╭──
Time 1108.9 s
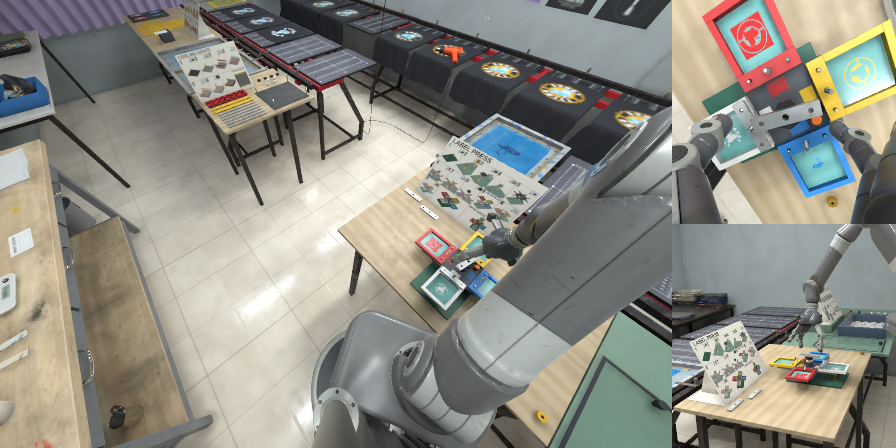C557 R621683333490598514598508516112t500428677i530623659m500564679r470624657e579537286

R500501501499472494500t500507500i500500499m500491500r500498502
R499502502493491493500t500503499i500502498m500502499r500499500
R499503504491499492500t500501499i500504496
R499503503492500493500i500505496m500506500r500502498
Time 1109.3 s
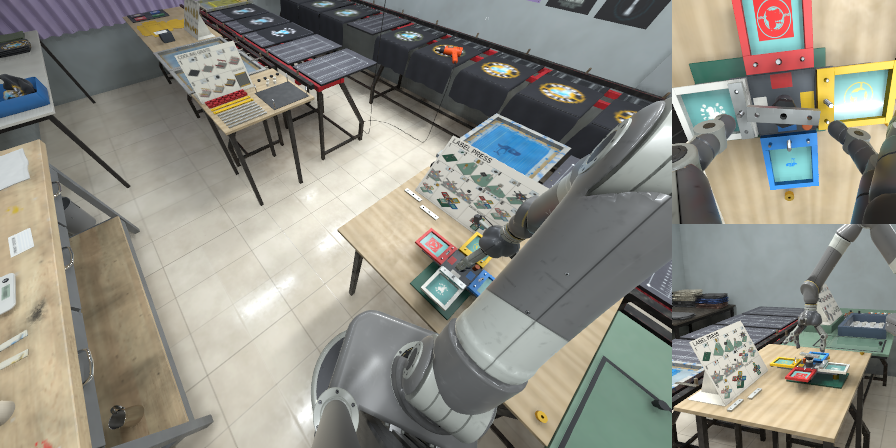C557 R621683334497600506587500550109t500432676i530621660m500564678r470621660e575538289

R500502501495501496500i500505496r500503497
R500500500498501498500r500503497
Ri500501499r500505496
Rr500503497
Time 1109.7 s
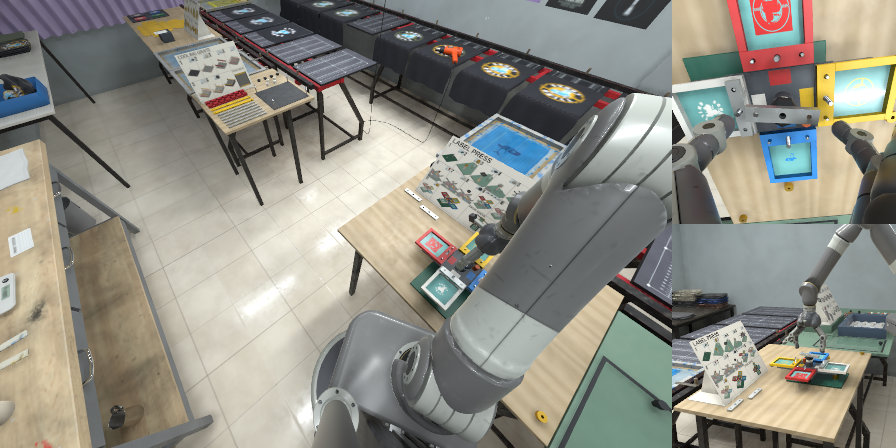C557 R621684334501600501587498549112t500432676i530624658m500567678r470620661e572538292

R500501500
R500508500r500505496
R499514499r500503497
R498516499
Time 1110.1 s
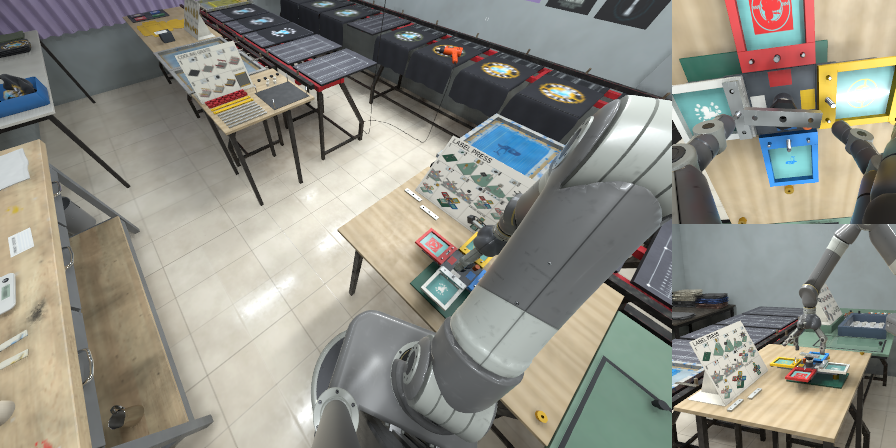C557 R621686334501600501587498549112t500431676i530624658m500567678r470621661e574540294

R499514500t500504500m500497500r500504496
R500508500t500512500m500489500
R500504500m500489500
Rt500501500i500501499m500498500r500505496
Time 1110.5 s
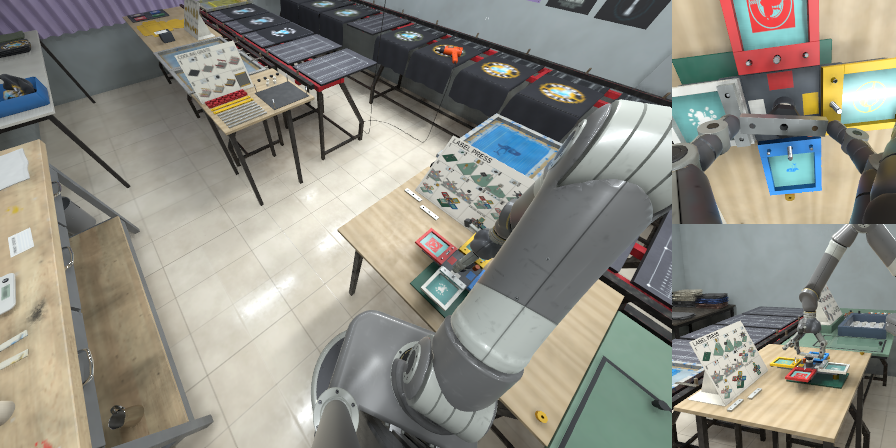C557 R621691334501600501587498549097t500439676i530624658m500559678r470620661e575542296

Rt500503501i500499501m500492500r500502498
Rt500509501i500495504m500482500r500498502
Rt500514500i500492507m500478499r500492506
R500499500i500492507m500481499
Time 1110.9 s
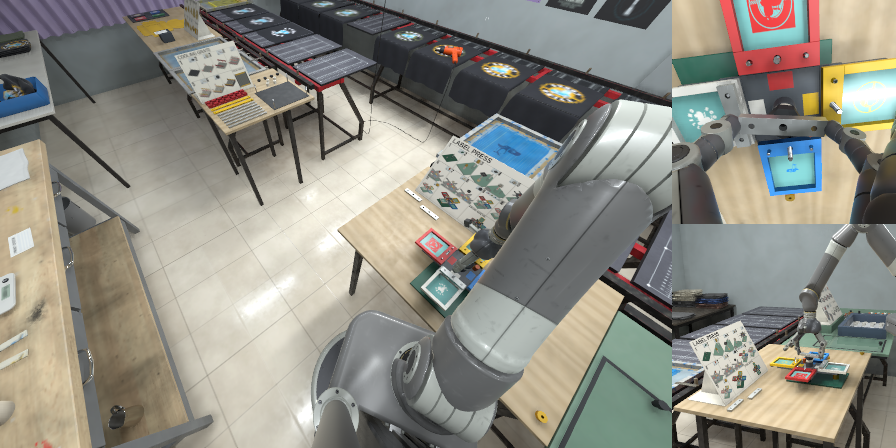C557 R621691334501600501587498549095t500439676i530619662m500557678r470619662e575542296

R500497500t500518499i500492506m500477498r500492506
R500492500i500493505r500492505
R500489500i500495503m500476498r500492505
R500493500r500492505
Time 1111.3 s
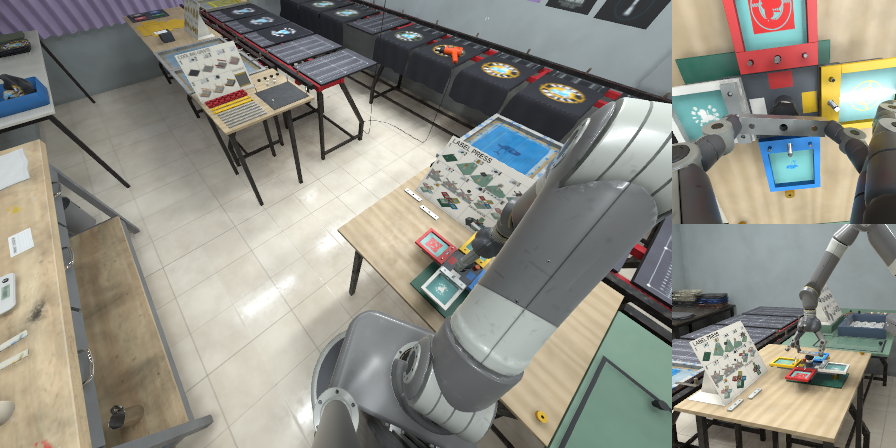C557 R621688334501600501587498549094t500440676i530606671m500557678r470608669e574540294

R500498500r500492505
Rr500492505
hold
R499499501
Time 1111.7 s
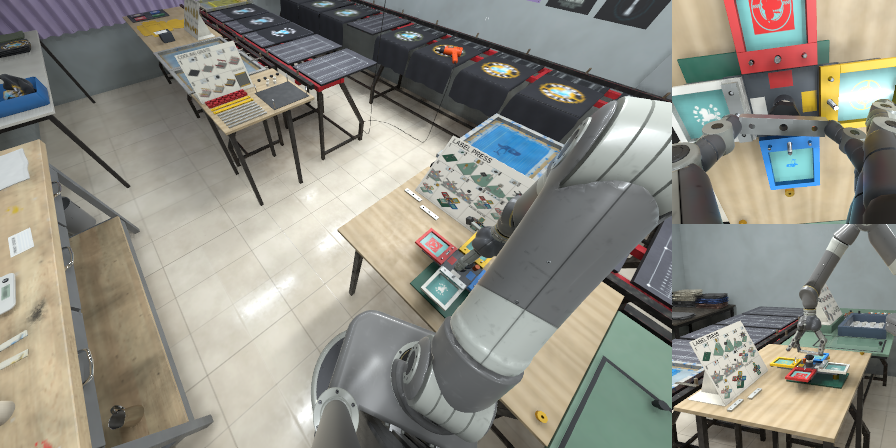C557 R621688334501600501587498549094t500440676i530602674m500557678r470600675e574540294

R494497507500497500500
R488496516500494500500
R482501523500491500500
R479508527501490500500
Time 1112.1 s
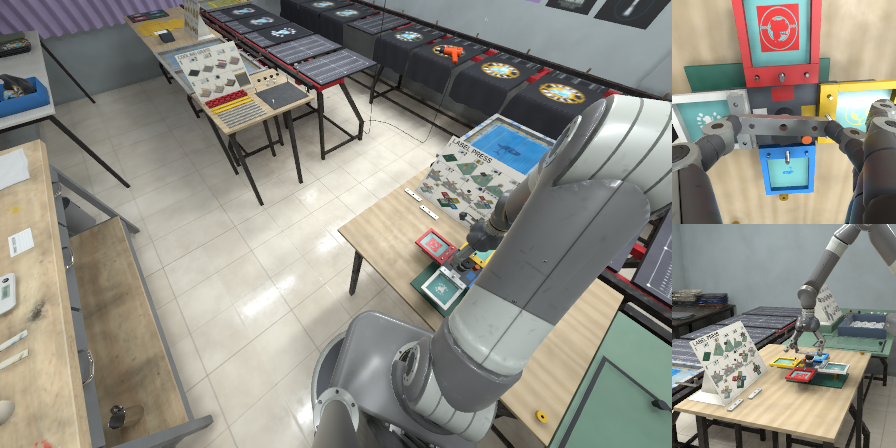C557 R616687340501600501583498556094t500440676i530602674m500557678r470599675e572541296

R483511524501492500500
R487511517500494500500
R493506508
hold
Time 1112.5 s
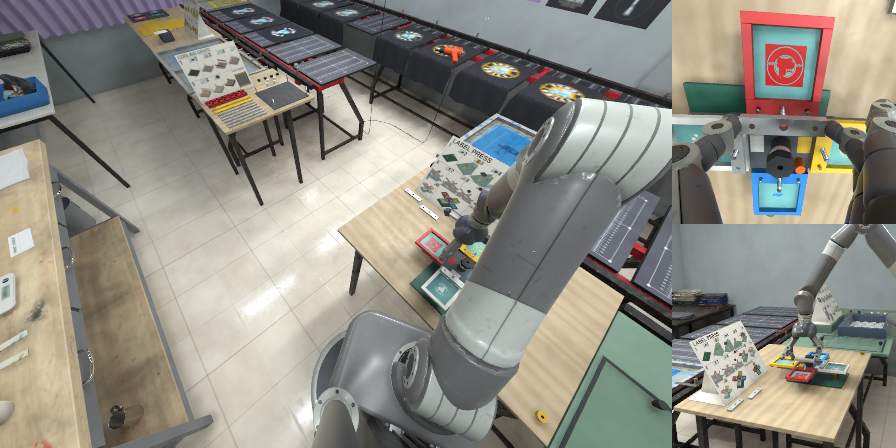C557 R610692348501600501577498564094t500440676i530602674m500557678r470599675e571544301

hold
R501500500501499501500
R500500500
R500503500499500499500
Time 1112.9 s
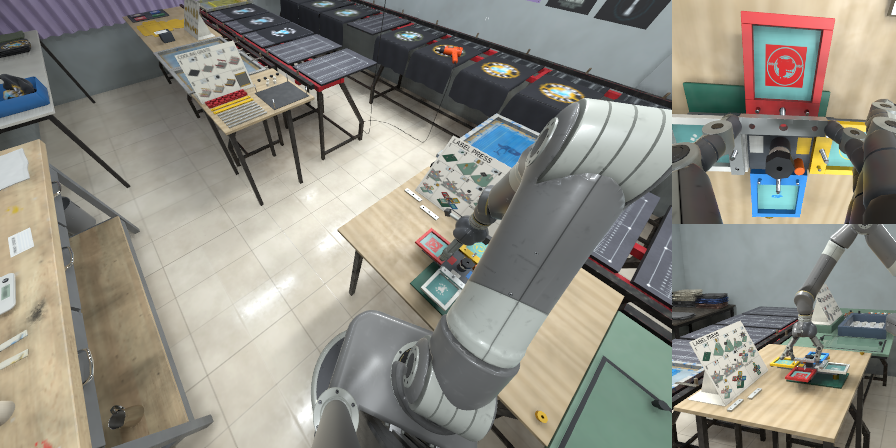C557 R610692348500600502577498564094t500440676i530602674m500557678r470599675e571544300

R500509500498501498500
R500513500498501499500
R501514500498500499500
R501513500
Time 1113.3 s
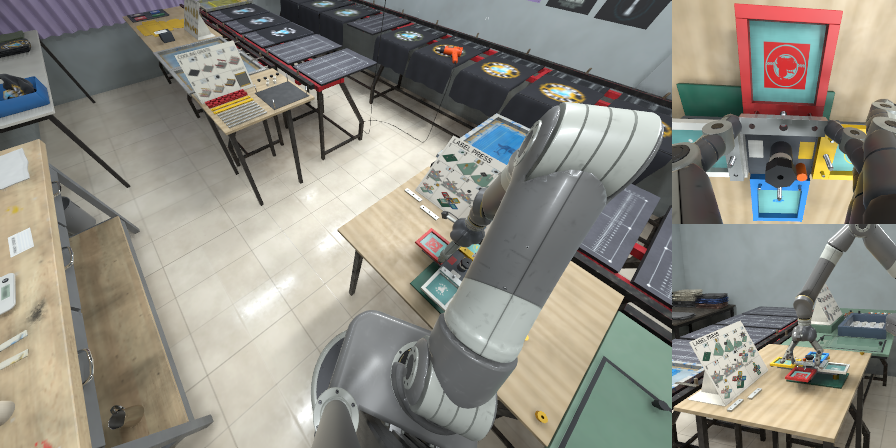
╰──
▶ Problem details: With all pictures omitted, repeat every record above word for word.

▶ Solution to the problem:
Time 1108.9 s
C557 R621683333490598514598508516112t500428677i530623659m500564679r470624657e579537286

R500501501499472494500t500507500i500500499m500491500r500498502
R499502502493491493500t500503499i500502498m500502499r500499500
R499503504491499492500t500501499i500504496
R499503503492500493500i500505496m500506500r500502498
Time 1109.3 s
C557 R621683334497600506587500550109t500432676i530621660m500564678r470621660e575538289

R500502501495501496500i500505496r500503497
R500500500498501498500r500503497
Ri500501499r500505496
Rr500503497
Time 1109.7 s
C557 R621684334501600501587498549112t500432676i530624658m500567678r470620661e572538292

R500501500
R500508500r500505496
R499514499r500503497
R498516499
Time 1110.1 s
C557 R621686334501600501587498549112t500431676i530624658m500567678r470621661e574540294

R499514500t500504500m500497500r500504496
R500508500t500512500m500489500
R500504500m500489500
Rt500501500i500501499m500498500r500505496
Time 1110.5 s
C557 R621691334501600501587498549097t500439676i530624658m500559678r470620661e575542296

Rt500503501i500499501m500492500r500502498
Rt500509501i500495504m500482500r500498502
Rt500514500i500492507m500478499r500492506
R500499500i500492507m500481499
Time 1110.9 s
C557 R621691334501600501587498549095t500439676i530619662m500557678r470619662e575542296

R500497500t500518499i500492506m500477498r500492506
R500492500i500493505r500492505
R500489500i500495503m500476498r500492505
R500493500r500492505
Time 1111.3 s
C557 R621688334501600501587498549094t500440676i530606671m500557678r470608669e574540294

R500498500r500492505
Rr500492505
hold
R499499501
Time 1111.7 s
C557 R621688334501600501587498549094t500440676i530602674m500557678r470600675e574540294

R494497507500497500500
R488496516500494500500
R482501523500491500500
R479508527501490500500
Time 1112.1 s
C557 R616687340501600501583498556094t500440676i530602674m500557678r470599675e572541296

R483511524501492500500
R487511517500494500500
R493506508
hold
Time 1112.5 s
C557 R610692348501600501577498564094t500440676i530602674m500557678r470599675e571544301

hold
R501500500501499501500
R500500500
R500503500499500499500
Time 1112.9 s
C557 R610692348500600502577498564094t500440676i530602674m500557678r470599675e571544300

R500509500498501498500
R500513500498501499500
R501514500498500499500
R501513500
Time 1113.3 s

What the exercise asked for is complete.